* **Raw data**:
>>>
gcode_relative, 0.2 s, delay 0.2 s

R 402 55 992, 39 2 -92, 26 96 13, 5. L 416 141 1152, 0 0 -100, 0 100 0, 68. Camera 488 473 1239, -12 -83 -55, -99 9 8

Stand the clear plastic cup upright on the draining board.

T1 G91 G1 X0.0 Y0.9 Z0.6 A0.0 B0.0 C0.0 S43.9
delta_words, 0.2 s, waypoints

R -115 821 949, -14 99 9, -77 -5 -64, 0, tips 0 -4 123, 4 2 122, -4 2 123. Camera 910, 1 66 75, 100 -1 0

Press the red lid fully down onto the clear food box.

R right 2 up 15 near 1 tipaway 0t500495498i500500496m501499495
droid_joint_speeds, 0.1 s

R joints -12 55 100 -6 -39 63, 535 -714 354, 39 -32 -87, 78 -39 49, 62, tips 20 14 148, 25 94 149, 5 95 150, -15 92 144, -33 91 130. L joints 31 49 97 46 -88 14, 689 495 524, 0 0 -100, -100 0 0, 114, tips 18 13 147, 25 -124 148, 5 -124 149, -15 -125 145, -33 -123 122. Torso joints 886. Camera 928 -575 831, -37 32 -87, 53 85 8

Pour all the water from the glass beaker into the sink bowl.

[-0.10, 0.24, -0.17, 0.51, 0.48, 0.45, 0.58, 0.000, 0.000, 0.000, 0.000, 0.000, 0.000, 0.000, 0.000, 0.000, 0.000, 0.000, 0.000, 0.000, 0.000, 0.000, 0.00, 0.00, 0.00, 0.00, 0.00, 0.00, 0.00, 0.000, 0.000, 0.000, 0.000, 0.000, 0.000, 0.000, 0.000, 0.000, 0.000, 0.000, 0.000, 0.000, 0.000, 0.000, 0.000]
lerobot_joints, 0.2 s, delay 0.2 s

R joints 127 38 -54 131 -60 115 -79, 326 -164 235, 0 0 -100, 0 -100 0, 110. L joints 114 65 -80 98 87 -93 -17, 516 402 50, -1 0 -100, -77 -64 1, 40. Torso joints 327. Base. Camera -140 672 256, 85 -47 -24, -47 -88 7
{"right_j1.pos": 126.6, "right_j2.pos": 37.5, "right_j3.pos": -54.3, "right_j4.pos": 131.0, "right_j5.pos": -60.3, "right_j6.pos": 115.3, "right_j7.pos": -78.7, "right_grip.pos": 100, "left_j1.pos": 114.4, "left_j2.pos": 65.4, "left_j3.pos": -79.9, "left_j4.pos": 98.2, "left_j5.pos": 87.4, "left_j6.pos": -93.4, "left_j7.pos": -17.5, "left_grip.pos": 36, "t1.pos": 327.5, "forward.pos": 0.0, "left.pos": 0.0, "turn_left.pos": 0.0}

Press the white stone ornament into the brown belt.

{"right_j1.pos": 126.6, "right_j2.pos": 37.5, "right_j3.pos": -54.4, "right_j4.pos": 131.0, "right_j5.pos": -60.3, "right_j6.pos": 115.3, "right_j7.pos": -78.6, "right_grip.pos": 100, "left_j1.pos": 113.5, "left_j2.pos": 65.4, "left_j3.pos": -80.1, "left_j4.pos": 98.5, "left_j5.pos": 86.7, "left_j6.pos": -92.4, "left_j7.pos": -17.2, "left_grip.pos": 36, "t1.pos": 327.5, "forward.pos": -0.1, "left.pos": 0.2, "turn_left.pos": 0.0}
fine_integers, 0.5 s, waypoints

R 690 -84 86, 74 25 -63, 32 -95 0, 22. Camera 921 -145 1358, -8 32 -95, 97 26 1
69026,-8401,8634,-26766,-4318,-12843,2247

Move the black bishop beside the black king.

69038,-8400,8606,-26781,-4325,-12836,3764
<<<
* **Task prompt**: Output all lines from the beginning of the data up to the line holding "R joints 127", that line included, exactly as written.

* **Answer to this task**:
gcode_relative, 0.2 s, delay 0.2 s

R 402 55 992, 39 2 -92, 26 96 13, 5. L 416 141 1152, 0 0 -100, 0 100 0, 68. Camera 488 473 1239, -12 -83 -55, -99 9 8

Stand the clear plastic cup upright on the draining board.

T1 G91 G1 X0.0 Y0.9 Z0.6 A0.0 B0.0 C0.0 S43.9
delta_words, 0.2 s, waypoints

R -115 821 949, -14 99 9, -77 -5 -64, 0, tips 0 -4 123, 4 2 122, -4 2 123. Camera 910, 1 66 75, 100 -1 0

Press the red lid fully down onto the clear food box.

R right 2 up 15 near 1 tipaway 0t500495498i500500496m501499495
droid_joint_speeds, 0.1 s

R joints -12 55 100 -6 -39 63, 535 -714 354, 39 -32 -87, 78 -39 49, 62, tips 20 14 148, 25 94 149, 5 95 150, -15 92 144, -33 91 130. L joints 31 49 97 46 -88 14, 689 495 524, 0 0 -100, -100 0 0, 114, tips 18 13 147, 25 -124 148, 5 -124 149, -15 -125 145, -33 -123 122. Torso joints 886. Camera 928 -575 831, -37 32 -87, 53 85 8

Pour all the water from the glass beaker into the sink bowl.

[-0.10, 0.24, -0.17, 0.51, 0.48, 0.45, 0.58, 0.000, 0.000, 0.000, 0.000, 0.000, 0.000, 0.000, 0.000, 0.000, 0.000, 0.000, 0.000, 0.000, 0.000, 0.000, 0.00, 0.00, 0.00, 0.00, 0.00, 0.00, 0.00, 0.000, 0.000, 0.000, 0.000, 0.000, 0.000, 0.000, 0.000, 0.000, 0.000, 0.000, 0.000, 0.000, 0.000, 0.000, 0.000]
lerobot_joints, 0.2 s, delay 0.2 s

R joints 127 38 -54 131 -60 115 -79, 326 -164 235, 0 0 -100, 0 -100 0, 110. L joints 114 65 -80 98 87 -93 -17, 516 402 50, -1 0 -100, -77 -64 1, 40. Torso joints 327. Base. Camera -140 672 256, 85 -47 -24, -47 -88 7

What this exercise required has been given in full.